Roger swatted a tsetse fly that had lit on his hand. He looked at his father with mischief in his eyes.

‘Well Dad, if everything is good for something, tell me what’s good about a tsetse?’

Hunt grinned. ‘You think you’ve got me there, you young rascal. All right, I’ll tell you what’s good about a tsetse. First I’ll admit it’s the most dangerous fly in the world, because its bite can give you sleeping sickness. That can happen, but usually doesn’t - most tsetse bites are harmless. But the good thing about this bad fly is that without it you wouldn’t be looking now at thousands of wild animals.
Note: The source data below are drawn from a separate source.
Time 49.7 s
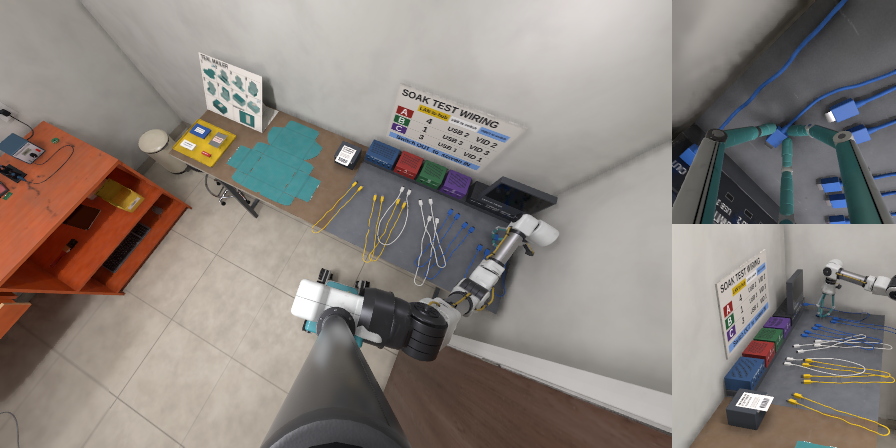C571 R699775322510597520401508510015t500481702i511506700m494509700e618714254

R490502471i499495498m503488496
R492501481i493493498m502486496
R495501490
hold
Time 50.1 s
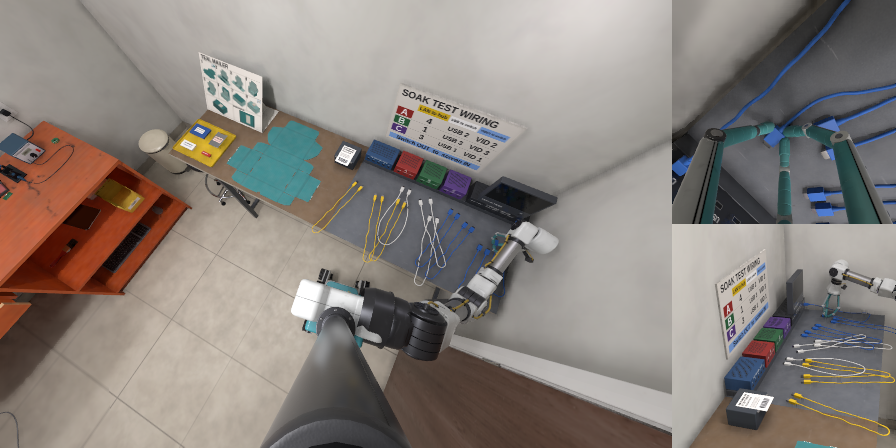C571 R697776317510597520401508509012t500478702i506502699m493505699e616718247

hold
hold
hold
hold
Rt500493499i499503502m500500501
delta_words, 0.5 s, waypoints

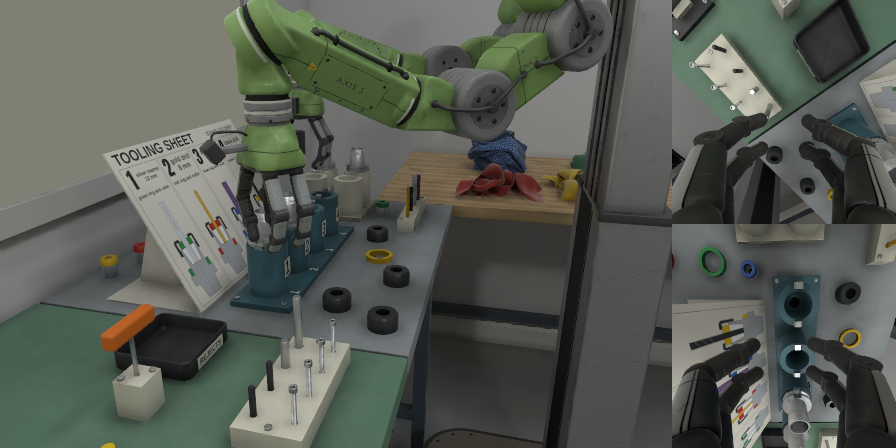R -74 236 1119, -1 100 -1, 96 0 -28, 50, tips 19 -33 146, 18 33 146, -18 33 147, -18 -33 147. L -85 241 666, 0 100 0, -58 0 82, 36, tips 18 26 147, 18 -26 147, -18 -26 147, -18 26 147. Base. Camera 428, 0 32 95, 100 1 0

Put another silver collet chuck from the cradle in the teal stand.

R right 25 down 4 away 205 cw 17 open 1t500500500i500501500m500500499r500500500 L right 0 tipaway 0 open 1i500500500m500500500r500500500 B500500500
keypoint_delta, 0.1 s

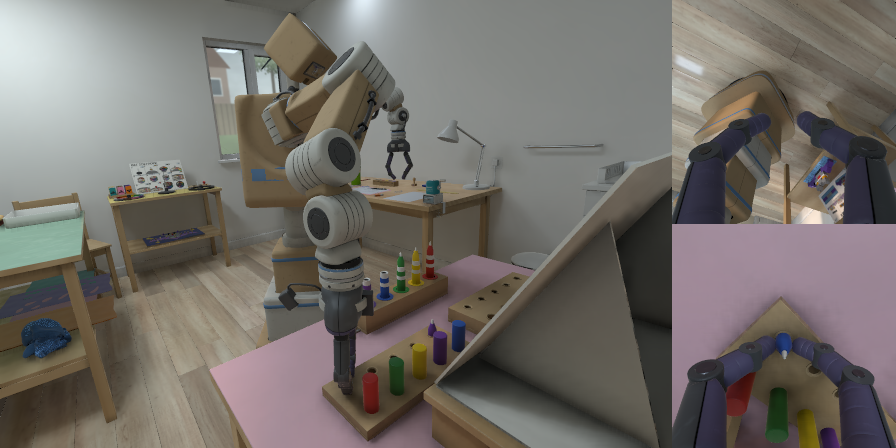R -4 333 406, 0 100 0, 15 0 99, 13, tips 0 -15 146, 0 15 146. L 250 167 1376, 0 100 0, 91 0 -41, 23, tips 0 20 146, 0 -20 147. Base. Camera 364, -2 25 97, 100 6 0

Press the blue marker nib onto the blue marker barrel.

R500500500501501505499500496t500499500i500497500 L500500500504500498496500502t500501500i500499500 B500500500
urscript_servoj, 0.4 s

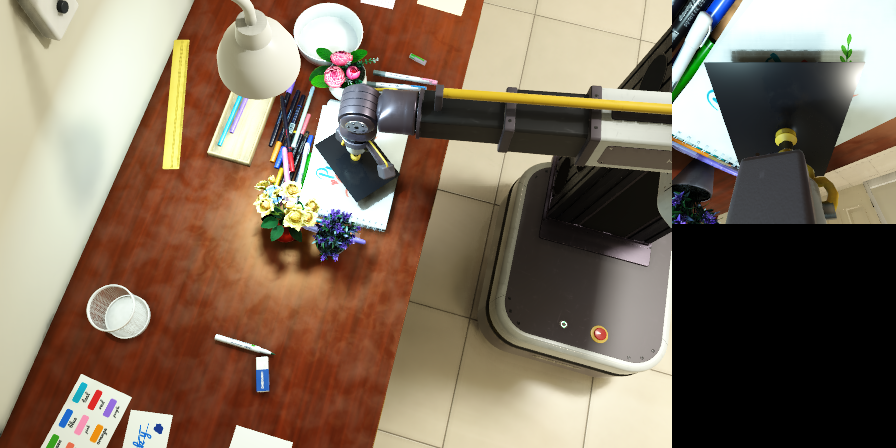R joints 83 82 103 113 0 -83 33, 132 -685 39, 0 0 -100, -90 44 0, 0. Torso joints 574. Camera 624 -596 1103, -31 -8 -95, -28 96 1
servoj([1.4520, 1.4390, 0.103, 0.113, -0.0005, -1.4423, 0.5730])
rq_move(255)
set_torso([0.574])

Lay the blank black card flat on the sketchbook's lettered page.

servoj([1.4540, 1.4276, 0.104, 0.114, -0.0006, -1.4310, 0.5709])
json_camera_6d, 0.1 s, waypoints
They just wouldn’t be here.’

‘How’s that?’

‘I remember once I was making a trip through the Tsavo game reserve with the warden and I swatted a tsetse. He said to me, ‘Don’t kill the tsetse. It’s our best friend. Without the tsetse we wouldn’t have any game park.’ I understood what he meant. The Africans raise millions of cattle and the cattle roam all over the land eating the grass right down to the roots, so that there is nothing left for the wild animals. But there is one place where the cattle can’t go. They can’t go into any area inhabited by tsetse flies, because the tsetse bite is deadly to cattle. So those parts of the country are left for the wild animals to enjoy.’